This analysis is of the debitcards dataset from the fpp2 package. The data is monthly retail debit card usage in Iceland (million ISK). Data is from January 2000 - August 2013.
Setup
library(fpp2)
## Loading required package: ggplot2
## Loading required package: forecast
## Registered S3 method overwritten by 'quantmod':
## method from
## as.zoo.data.frame zoo
## Loading required package: fma
## Loading required package: expsmooth
library(ggplot2)
library(forecast)
library(psych)
##
## Attaching package: 'psych'
## The following objects are masked from 'package:ggplot2':
##
## %+%, alpha
library(seasonal)
##
## Attaching package: 'seasonal'
## The following object is masked from 'package:psych':
##
## outlier
library(tseries)
Data
str(debitcards)
## Time-Series [1:164] from 2000 to 2014: 7.2 7.33 7.81 7.41 9.14 ...
describe(debitcards)
## vars n mean sd median trimmed mad min max range skew kurtosis se
## X1 1 164 15.83 4.81 16.34 15.76 5.61 7.2 26.68 19.47 0.01 -0.89 0.38
autoplot(debitcards)
decomp = seas(debitcards, x11="")
autoplot(decomp)
logdebit = log(debitcards)
ETS on all data
ETSmod = ets(logdebit, lambda = "auto")
ETSfc = forecast(ETSmod, h = 20)
autoplot(ETSfc)
ARIMA on all data
adf.test(logdebit, alternative = "stationary")
##
## Augmented Dickey-Fuller Test
##
## data: logdebit
## Dickey-Fuller = -3.0132, Lag order = 5, p-value = 0.1536
## alternative hypothesis: stationary
ARIMAmod = auto.arima(logdebit, lambda = "auto")
ARIMAfc = forecast(ARIMAmod, h =20)
autoplot(ARIMAfc)
Compare Models on All Data
checkresiduals(ETSfc)
##
## Ljung-Box test
##
## data: Residuals from ETS(A,A,A)
## Q* = 77.066, df = 8, p-value = 1.901e-13
##
## Model df: 16. Total lags used: 24
checkresiduals(ARIMAfc)
##
## Ljung-Box test
##
## data: Residuals from ARIMA(0,1,2)(0,1,1)[12]
## Q* = 62.223, df = 21, p-value = 5.851e-06
##
## Model df: 3. Total lags used: 24
accuracy(ETSfc)
## ME RMSE MAE MPE MAPE MASE
## Training set -0.0006943777 0.04663458 0.03620388 -0.02977931 1.344776 0.4199362
## ACF1
## Training set 0.1613487
accuracy(ARIMAfc)
## ME RMSE MAE MPE MAPE MASE
## Training set -0.002670112 0.0459881 0.03377275 -0.1020821 1.238912 0.391737
## ACF1
## Training set 0.01039682
The models are pretty much the same.

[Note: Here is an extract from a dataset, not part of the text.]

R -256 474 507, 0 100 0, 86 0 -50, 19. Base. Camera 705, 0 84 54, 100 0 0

The ETS model is less biased, but neither are particularly biased. The RMSE, MAPE, and MASE are very similar in each model. The ARIMA model has less autocorrelation. I would probably choose the ARIMA model, but I don't think its a consequential choice.
Split data
trainData = window(logdebit, end = c(2013,2))

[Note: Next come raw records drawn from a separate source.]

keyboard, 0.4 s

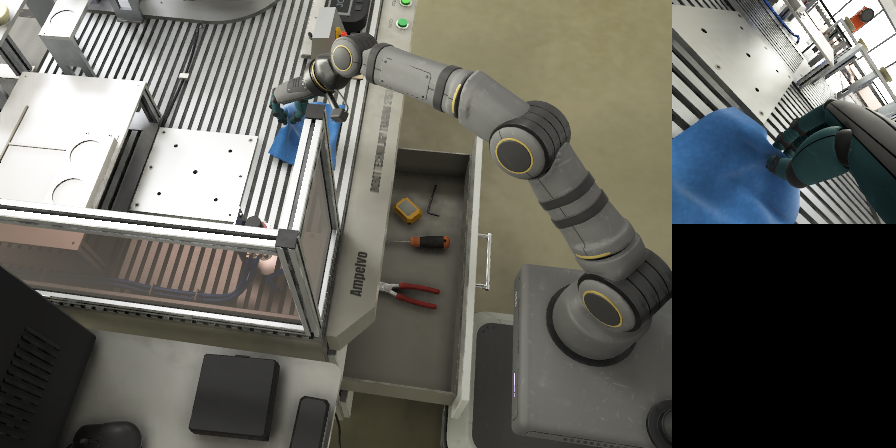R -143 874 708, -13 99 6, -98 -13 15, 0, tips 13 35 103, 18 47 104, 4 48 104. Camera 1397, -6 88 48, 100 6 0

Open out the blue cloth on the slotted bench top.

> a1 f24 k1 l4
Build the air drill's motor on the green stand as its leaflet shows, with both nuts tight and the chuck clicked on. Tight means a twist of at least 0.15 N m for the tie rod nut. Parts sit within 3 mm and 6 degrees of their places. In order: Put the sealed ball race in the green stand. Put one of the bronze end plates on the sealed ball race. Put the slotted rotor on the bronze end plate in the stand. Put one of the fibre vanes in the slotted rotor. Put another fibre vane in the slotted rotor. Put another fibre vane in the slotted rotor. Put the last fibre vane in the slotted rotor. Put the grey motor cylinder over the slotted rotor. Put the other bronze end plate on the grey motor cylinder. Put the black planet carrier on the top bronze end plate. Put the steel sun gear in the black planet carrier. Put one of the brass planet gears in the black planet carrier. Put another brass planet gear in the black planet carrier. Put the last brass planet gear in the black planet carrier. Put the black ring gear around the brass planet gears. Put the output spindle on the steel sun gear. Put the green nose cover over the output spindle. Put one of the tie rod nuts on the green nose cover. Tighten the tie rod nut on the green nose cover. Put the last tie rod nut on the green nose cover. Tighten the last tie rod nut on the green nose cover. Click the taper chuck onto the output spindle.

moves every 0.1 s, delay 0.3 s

testData = window(logdebit, start = c(2013,3))
ETS on training data
ETSmod1 = ets(trainData, lambda = "auto")
ETSfc1 = forecast(ETSmod1, h =20)
autoplot(ETSfc1)
ARIMA on training data
adf.test(trainData, alternative = "stationary")
##
## Augmented Dickey-Fuller Test
##
## data: trainData
## Dickey-Fuller = -2.6974, Lag order = 5, p-value = 0.2856
## alternative hypothesis: stationary
ARIMAmod1 = auto.arima(trainData, lambda = "auto")
ARIMAfc1 = forecast(ARIMAmod1, h =20)
autoplot(ARIMAfc1)
Check Accuracy on Test Data
checkresiduals(ETSfc1)
##
## Ljung-Box test
##
## data: Residuals from ETS(A,A,A)
## Q* = 60.057, df = 8, p-value = 4.542e-10
##
## Model df: 16. Total lags used: 24
checkresiduals(ARIMAfc1)
##
## Ljung-Box test
##
## data: Residuals from ARIMA(0,1,2)(0,1,1)[12]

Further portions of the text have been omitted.